The Police Superintendent at Ripley received Lord Peter at first frigidly, and later, when he found out who he was, with a mixture of the official attitude to private detectives and the official attitude to a Duke's son.

"I've come to you," said Wimsey, "because you can do this combin'-out business a sight better'n an amateur like myself. I suppose your fine organisation's hard at work already, what?"

"Naturally," said the Superintendent, "but it's not altogether easy to trace a motor-cycle without knowing the number. Look at the Bournemouth Murder." He shook his head regretfully and accepted a Villar y Villar.

"We didn't think at first of connecting him with the number-plate business," the Superintendent went on in a careless tone which somehow conveyed to Lord Peter that his own remarks within the last half-hour had established the connection in the official mind for the first time. "Of course, if he'd been seen going through Ripley without a number-plate he'd have been noticed and stopped, whereas with Mr. Foulis's he was as safe as-as the Bank of England," he concluded in a burst of originality.

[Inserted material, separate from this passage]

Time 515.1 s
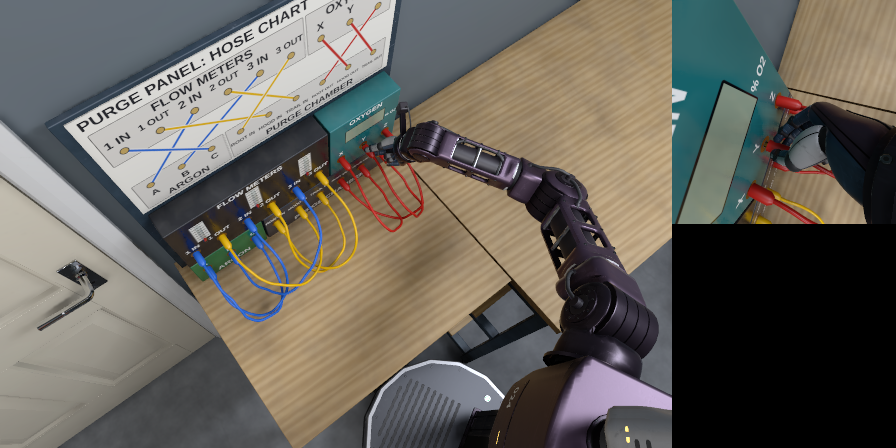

"Obviously," said Wimsey. "Very agitatin' for the parson, poor chap. So early in the mornin', too. I suppose it was just taken to be a practical joke?"

"Just that," agreed the Superintendent, "but, after hearing what you have to tell us, we shall use our best efforts to get the man. I expect his grace won't be any too sorry to hear he's found. You may rely on us, and if we find the man or the number-plates-"

"Lord bless us and save us, man," broke in Lord Peter with unexpected vivacity, "you're not goin' to waste your time lookin' for the number-plates. What d'you s'pose he'd pinch the curate's plates for if he wanted to advertise his own about the neighbourhood? Once you drop on them you've got his name and address; s'long as they're in his trousers pocket you're up a gum-tree. Now, forgive me, Superintendent, for shovin' along with my opinion, but I simply can't bear to think of you takin' all that trouble for nothin'-draggin' ponds an' turnin' over rubbish-heaps to look for number-plates that ain't there. You just scour the railway-stations for a young man six foot one or two with a No. 10 shoe, and dressed in a Burberry that's lost its belt, and with a deep scratch on one of his hands. And look here, here's my address, and I'll be very grateful if you'll let me know anything that turns up. So awkward for my brother, y'know, all this. Sensitive man; feels it keenly. By the way, I'm a very uncertain bird-always hoppin' about; you might wire me any news in duplicate, to Riddlesdale and to town-no Piccadilly. Always delighted to see you, by the way, if ever you're in town. You'll forgive me slopin' off now, won't you? I've got a lot to do."

Returning to Riddlesdale, Lord Peter found a new visitor seated at the tea-table. At Peter's entry he rose into towering height, and extended a shapely, expressive hand that would have made an actor's fortune. He was not an actor, but he found this hand useful, nevertheless, in the exploitation of dramatic moments. His magnificent build and the nobility of his head and mask were impressive; his features were flawless; his eyes ruthless. The Dowager Duchess had once remarked: "Sir Impey Biggs is the handsomest man in England, and no woman will ever care twopence for him." He was, in fact thirty-eight, and a bachelor, and was celebrated for his rhetoric and his suave but pitiless dissection of hostile witnesses. The breeding of canaries was his unexpected hobby, and besides their song he could appreciate no music but revue airs. He answered Wimsey's greeting in his beautiful, resonant, and exquisitely controlled voice. Tragic irony, cutting contempt, or a savage indignation were the emotions by which Sir Impey Biggs swayed court and jury; he prosecuted murderers of the innocent, defended in actions for criminal libel, and, moving others, was hard as stone. Wimsey expressed himself delighted to see him in a voice, by contrast, more husky and hesitant even than usual.